Ibn Sina (Avicenna) And His Medical Science Legacy Edited by Tachsin Fernandi
Avicenna, pronounced av ih SEHN uh (980-1037), also known as Ibn-Sina, pronounced IHB uhn SEE nah, was an Arab physician, philosopher, astronomer, and poet. He wrote Canon of Medicine, which was used as a medical text for over 600 years. It is still occasionally used in Asia. Avicenna's major philosophical work, The Cure, presented his interpretation of the philosophy of Aristotle. Of any of his books, it had the greatest effect on Western thought. Avicenna was born near Bokhara in what was then part of the Persian Empire (now Bukhara in Uzbekistan). He began to practice medicine at 16. When only 20, he was known as the most learned person of his time.
Avicenna, an Arab physician of the late 900's and early 1000's, produced a vast medical encyclopedia called Canon of Medicine. It summed up the medical knowledge of the time and accurately described meningitis, tetanus, and many other diseases. The work became popular in Europe, where it influenced medical education for more than 600 years.
A series of epidemics swept across Europe during the Middle Ages.

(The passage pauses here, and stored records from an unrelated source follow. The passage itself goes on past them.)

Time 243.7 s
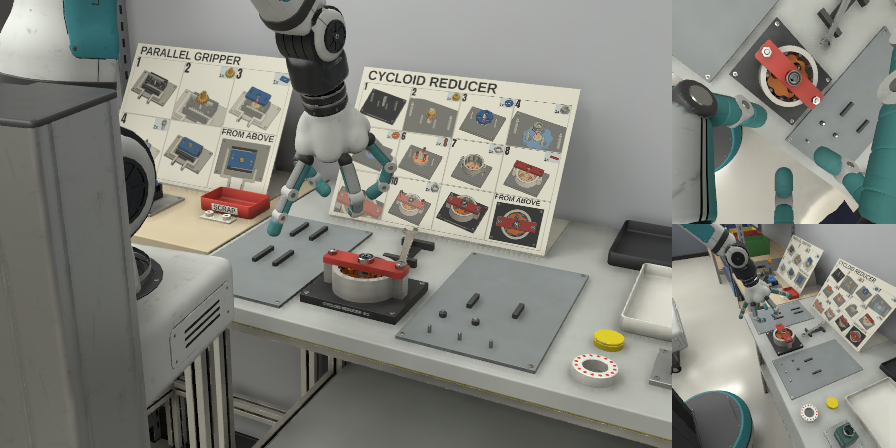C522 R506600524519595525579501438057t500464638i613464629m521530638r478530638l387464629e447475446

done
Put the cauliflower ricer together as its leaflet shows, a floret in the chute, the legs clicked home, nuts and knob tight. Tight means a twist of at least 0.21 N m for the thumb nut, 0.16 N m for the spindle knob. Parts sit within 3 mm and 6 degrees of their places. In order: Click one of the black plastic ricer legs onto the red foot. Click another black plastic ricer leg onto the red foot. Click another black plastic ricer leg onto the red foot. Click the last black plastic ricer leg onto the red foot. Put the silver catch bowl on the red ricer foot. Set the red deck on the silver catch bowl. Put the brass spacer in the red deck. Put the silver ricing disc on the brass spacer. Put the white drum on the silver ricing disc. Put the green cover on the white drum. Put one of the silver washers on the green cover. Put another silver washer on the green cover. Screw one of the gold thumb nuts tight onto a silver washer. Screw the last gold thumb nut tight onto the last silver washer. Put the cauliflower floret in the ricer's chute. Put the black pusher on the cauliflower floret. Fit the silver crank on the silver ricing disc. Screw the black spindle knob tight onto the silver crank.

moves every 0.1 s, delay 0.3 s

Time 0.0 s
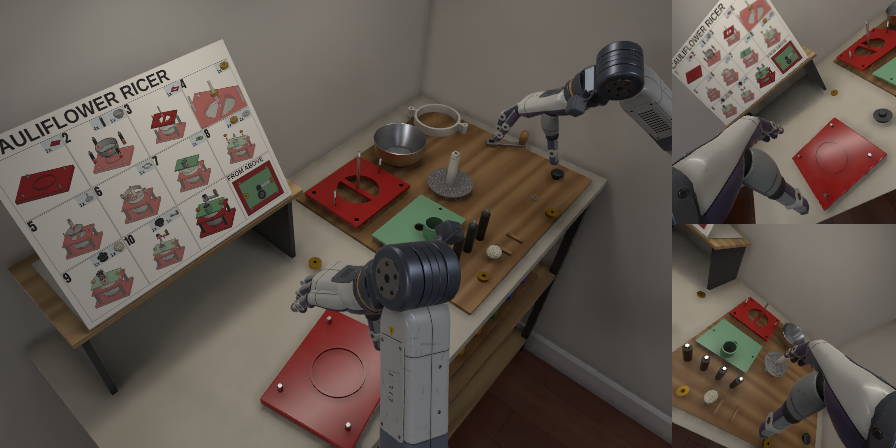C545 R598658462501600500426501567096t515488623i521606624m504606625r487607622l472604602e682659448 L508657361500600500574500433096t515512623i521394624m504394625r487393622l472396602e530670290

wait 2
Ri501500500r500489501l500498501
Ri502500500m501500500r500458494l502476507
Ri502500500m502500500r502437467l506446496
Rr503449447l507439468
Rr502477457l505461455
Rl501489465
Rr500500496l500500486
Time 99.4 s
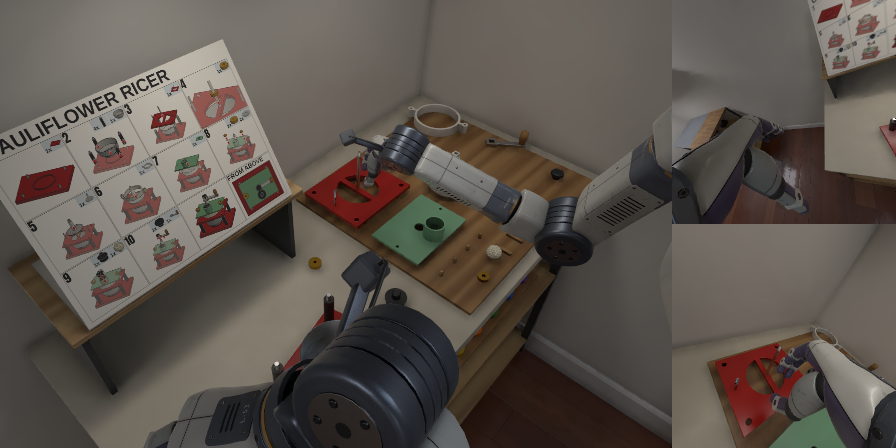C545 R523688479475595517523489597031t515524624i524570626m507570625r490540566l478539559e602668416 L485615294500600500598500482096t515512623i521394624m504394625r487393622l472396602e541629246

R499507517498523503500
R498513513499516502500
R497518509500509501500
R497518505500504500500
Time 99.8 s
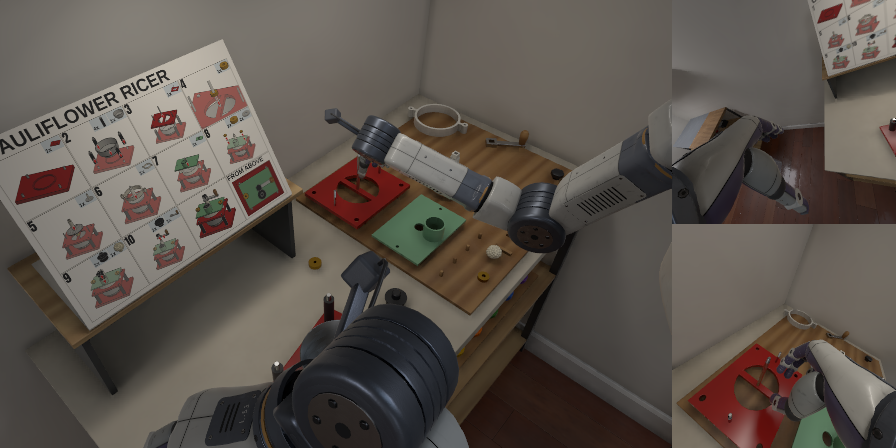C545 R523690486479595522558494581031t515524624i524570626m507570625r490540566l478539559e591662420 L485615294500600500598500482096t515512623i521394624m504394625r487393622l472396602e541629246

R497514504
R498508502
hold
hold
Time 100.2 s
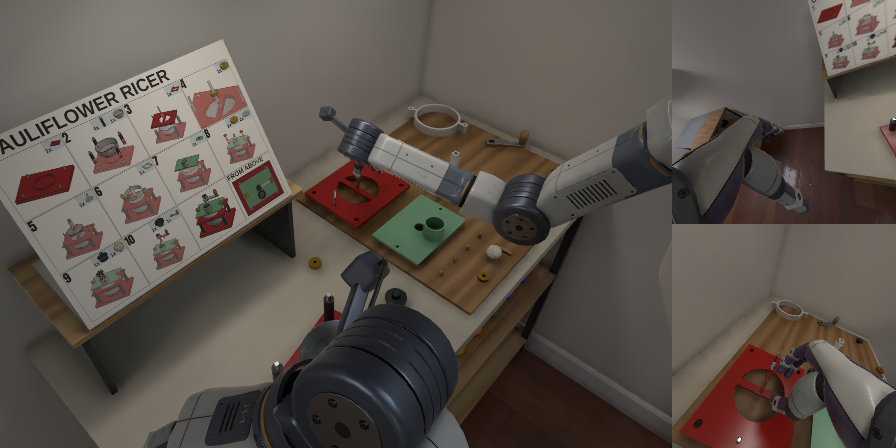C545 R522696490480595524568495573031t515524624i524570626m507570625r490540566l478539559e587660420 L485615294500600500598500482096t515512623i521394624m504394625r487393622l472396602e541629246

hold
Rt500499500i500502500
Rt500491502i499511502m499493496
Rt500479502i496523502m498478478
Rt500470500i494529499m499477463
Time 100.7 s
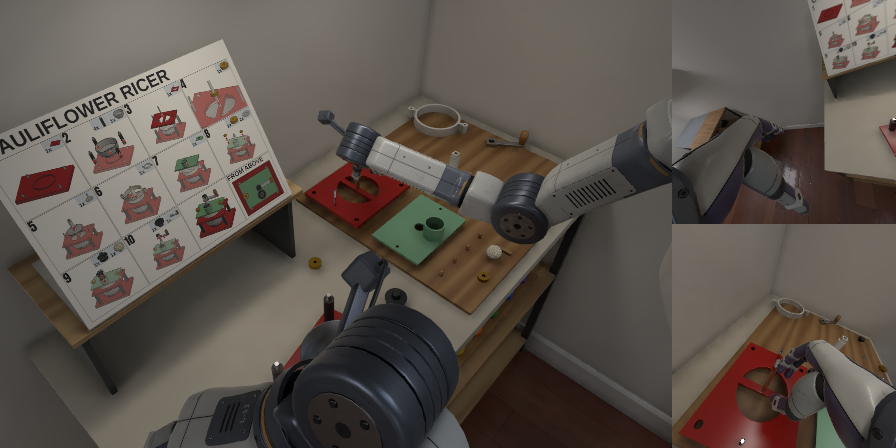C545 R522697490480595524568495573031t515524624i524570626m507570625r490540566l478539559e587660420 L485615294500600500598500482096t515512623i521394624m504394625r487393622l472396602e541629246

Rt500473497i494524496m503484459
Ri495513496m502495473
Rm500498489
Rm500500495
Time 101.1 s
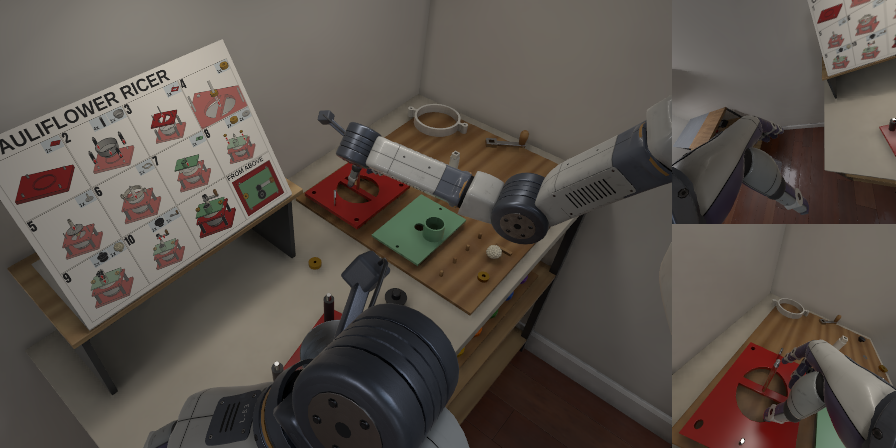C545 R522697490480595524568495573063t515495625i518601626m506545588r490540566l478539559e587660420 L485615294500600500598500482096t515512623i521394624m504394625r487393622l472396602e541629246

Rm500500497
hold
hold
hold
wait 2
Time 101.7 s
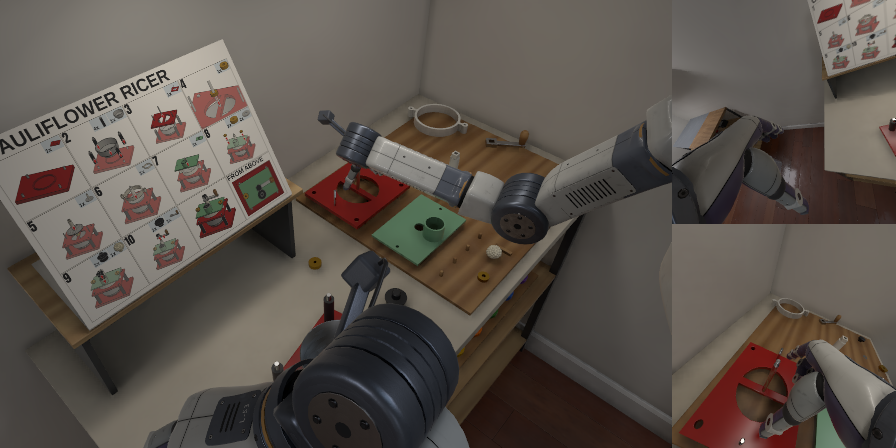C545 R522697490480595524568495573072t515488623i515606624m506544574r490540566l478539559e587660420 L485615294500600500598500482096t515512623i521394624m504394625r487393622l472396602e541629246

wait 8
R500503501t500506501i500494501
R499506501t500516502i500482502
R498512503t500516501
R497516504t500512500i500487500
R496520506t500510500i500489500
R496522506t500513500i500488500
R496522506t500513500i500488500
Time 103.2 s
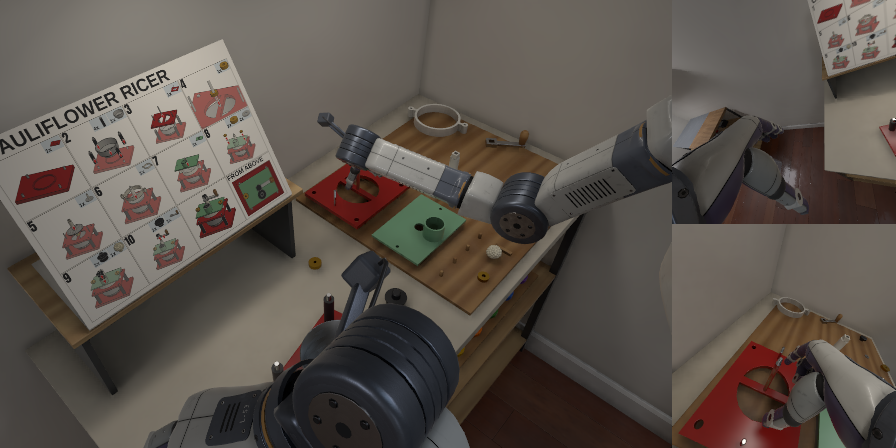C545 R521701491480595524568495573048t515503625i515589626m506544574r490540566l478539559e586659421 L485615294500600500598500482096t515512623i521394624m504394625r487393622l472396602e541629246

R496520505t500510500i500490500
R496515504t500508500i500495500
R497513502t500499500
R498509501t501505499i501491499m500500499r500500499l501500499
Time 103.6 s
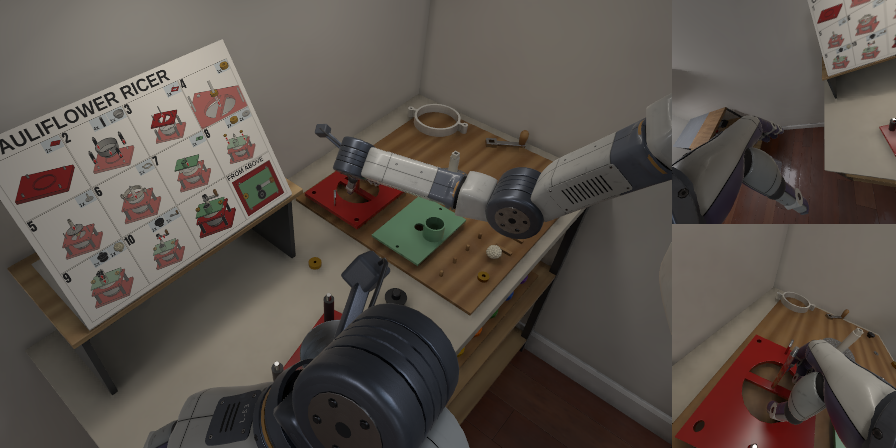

Outbreaks of leprosy began in the 500's and reached their peak in the 1200's. In the mid-1300's, a terrible outbreak of plague, now known as the Black Death, killed about a fourth of Europe's people. Throughout the medieval period, smallpox and other diseases attacked hundreds of thousands of people.
The chief medical advances in Europe during the Middle Ages were the founding of many hospitals and the first university medical schools. Christian religious groups established hundreds of charitable hospitals for victims of leprosy. In the 900's, a medical school was started in Salerno, Italy. It became the chief center of medical learning in Europe during the 1000's and 1100's. Other important medical schools developed in Europe after 1000. During the 1100's and 1200's, many of these schools became part of newly developing universities, such as the University of Bologna in Italy and the University of Paris in France.
The Renaissance
A new scientific spirit developed during the Renaissance, the great cultural movement that swept across Western Europe from about 1300 to the 1600's. Before this time, most societies had strictly limited the practice of dissecting (cutting up) human corpses for scientific study. But laws against dissection were relaxed during the Renaissance. As a result, the first truly scientific studies of the human body began.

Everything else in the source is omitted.